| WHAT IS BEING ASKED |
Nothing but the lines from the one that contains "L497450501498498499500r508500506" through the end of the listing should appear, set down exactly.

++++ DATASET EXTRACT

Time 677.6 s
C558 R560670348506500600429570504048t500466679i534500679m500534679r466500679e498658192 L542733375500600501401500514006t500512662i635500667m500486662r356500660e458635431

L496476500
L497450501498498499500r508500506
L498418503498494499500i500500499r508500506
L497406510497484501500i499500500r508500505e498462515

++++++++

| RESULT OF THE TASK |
L497450501498498499500r508500506
L498418503498494499500i500500499r508500506
L497406510497484501500i499500500r508500505e498462515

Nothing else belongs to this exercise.